You may be on crutches for 6 to 12 weeks immediately after your surgery. Doctors can monitor healing progress using X-rays or MRI scans. During that time, your surgeon works closely with NYU Langone physical therapists to customize a timeline for your return to physical activity.

Arthroscopic Cleansing

Arthroscopic cleansing is a minimally invasive surgical technique doctors use to remove bone chips or loose pieces of cartilage that may be causing pain or affecting a joint’s range of motion. This surgery is often performed at the same time as core decompression, but if the results of diagnostic tests indicate that removing loose pieces of bone or cartilage may improve joint movement, and osteonecrosis is not severe enough to warrant core decompression, arthroscopy may be performed on its own.

Surgeons perform arthroscopy using regional anesthesia. After making small incisions around the joint, a surgeon inserts a pencil-sized instrument called an arthroscope, which has a light and a camera lens at its tip, into one of the incisions. This enables the doctor to view the interior of the joint on a monitor. He or she can detect any damage to the bones where they meet in the joint.

After the arthroscope is positioned correctly, the surgeon inserts small surgical instruments through a second incision and uses them to remove loose pieces of bone or cartilage.

What to Expect After Arthroscopic Cleansing

Arthroscopic surgery is almost always an outpatient procedure, and you can expect to go home within hours of surgery. Most people who have this procedure performed on the hip or knee are able to walk with crutches almost immediately after the procedure. Our pain management specialists ensure you have the medication you need to remain comfortable during recovery.

Doctors recommend using crutches for two to three weeks, and your surgeon schedules a follow-up appointment for two weeks after surgery to remove stitches and confirm that the incision wounds are healing. Your surgeon also examines your hip or knee and asks you to move your leg gently in different directions to assess its range of motion after surgery.

Our doctors recommend starting physical therapy in the days after surgery. Physical therapy helps you to rebuild muscle strength, flexibility, and range of motion in the joint.


If an osteonecrosis lesion in the femur, or thighbone, has not spread beyond the hip or knee joint, and if the bones in the joint have not collapsed, a surgeon may perform a procedure called an osteotomy.

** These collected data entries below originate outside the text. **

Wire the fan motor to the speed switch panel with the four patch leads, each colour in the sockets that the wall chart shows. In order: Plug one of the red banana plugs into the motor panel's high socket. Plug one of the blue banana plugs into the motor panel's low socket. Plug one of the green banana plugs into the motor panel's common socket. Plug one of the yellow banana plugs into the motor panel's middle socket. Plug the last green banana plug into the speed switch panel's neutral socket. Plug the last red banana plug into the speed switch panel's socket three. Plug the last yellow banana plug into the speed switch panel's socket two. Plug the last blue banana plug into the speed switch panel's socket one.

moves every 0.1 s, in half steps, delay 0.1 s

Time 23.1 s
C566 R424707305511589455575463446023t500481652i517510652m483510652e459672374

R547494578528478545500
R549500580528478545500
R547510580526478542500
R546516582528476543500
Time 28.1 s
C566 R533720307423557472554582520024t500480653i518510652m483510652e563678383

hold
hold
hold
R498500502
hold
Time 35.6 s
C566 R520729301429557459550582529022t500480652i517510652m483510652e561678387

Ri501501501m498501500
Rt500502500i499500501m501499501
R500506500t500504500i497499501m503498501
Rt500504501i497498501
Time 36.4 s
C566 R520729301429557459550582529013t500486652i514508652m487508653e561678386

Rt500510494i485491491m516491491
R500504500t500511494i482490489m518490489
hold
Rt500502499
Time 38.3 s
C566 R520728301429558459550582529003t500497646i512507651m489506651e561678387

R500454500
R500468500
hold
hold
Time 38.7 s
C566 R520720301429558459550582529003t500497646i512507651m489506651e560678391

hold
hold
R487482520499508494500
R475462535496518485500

In this procedure, a surgeon cuts small pieces of bone from the femur at the hip or knee joint, altering the alignment of the limb and therefore changing the way the body’s weight is balanced on the joint.

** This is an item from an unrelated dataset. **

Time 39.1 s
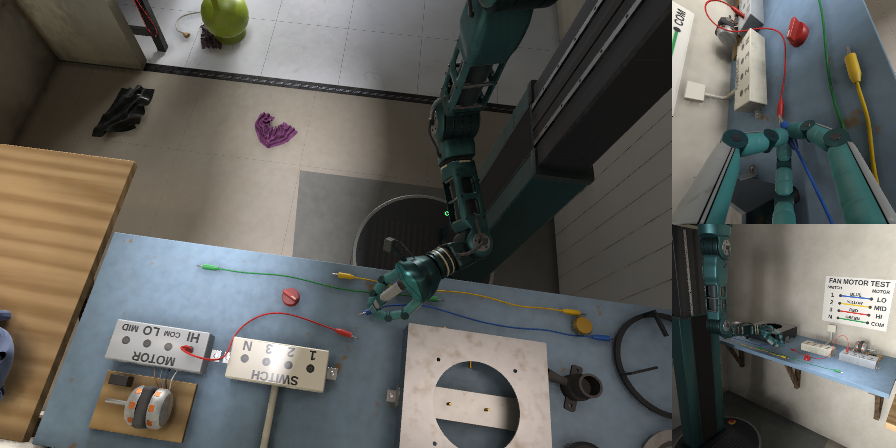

The goal of this realignment is to redistribute the body’s weight away from the lesion and onto a strong, healthy part of the bone, limiting further damage and preserving the joint.

Surgeons perform osteotomy using general or regional anesthesia. Your doctor can help you decide which approach is best for you.

What to Expect After Osteotomy

After surgery, you remain in the hospital for several days while the bone begins to heal. During this time, our pain management specialists ensure that you recover comfortably and have the medication you need. In addition, a physical therapist visits you and assesses your range of motion. He or she also helps you stand and walk using crutches or a walker.

Doctors schedule a follow-up appointment to remove stitches or staples two weeks after surgery. Crutches or a cane are required for at least six additional weeks.

Doctors recommend starting physical therapy to rebuild strength and range of motion in the hip or knee as soon as you can walk without pain.